The use of microorganisms, such as bakers' yeast, for bio-reduction processes will also become more widespread. The rate of expansion of this area of biotransformations will be slower due to the inevitable problems associated with the use of whole-cell systems ( Roberts, et al., 1995). The employment of dehydrogenase enzymes for the reduction or oxidation of organic substrates will also become more attractive to the synthetic organic chemist in the wake of further refinement of cofactor recycling systems.
More research work is needed on the use of enzymes for other oxidation reactions (Baeyer-Villiger type reactions, controlled hydroxylation etc.) before more extensive use is made of these catalysts. In five years time the situation should be different.
Similarly the use of enzymes for the stereocontrolled formation of carbon-carbon bonds will need more attention in research laboratories before the full potential of these catalysts is realized. The exceptions are the enzymes that catalyse the stereoselective formation of cyanohydrins which are now available for more routine use.
The possibility of setting up a cascade of enzyme-catalysed reactions in the same "pot" is very attractive. The conversion of the racemic hydroxy acid (46) into the amino-acid (47) illustrates the sort of coupled process that is feasible (Scheme 9). (Schmidt-Kastner and Egerer, 1984): note that co-factor recycling is accommodated within this sequence.
The preparation of unusual sugars, and sugar analogues, using enzyme-catalysed processes will gain prominence (Toone et al., 1989). The work of Card et al. (1986) (Scheme 10) illustrates the elegant way in which fairly complex end-products can be built up without the need for extensive protection/deprotection sequences.

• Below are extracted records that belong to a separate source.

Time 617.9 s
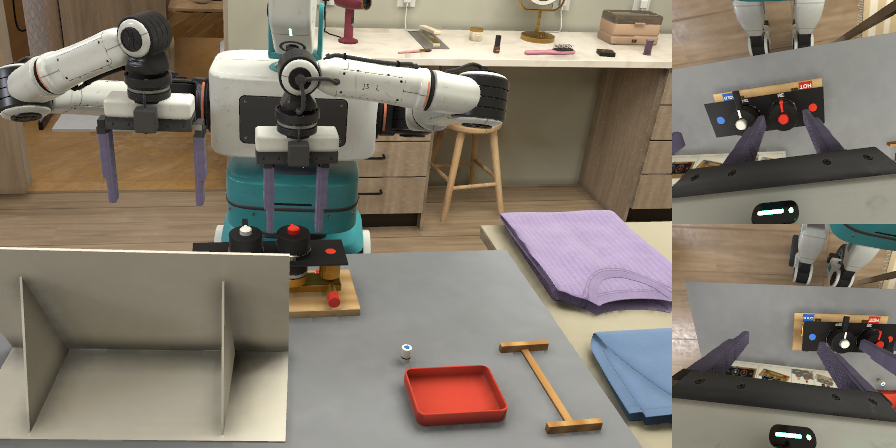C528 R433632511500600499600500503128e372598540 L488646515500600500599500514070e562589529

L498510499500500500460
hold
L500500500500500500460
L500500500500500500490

An analogous multi-enzyme approach has been applied to the synthesis of the nucleotide coenzyme GDP-mannose (48) (Scheme 11). In this reaction the GTP is initially prepared from GMP using cofactor recycling. The GTP thus formed can then be combined with mannose-1-phosphate (49) in the presence of GDP-mannose pyrophosphorylase to yield the product ( Pallanca and Turner, 1993).
In an extension of this work, those enzymes that utilise GDP-mannose as a source of mannose are also being studied ( Pallanca and Turner, 1993). These mannosyl transferases catalyse the transfer of mannose to lipid linked substrates thus generating complex mannosyl containing oligosaccharides that are important constituents of natural N-linked glycoproteins. It has been shown that the novel lipid-linked substrate (50) can act as an efficient acceptor for mannose transfer thereby opening the way for the use of this approach to synthesise oligosaccharides on a preparative scale (Scheme 12) (Flitsch et al., 1991).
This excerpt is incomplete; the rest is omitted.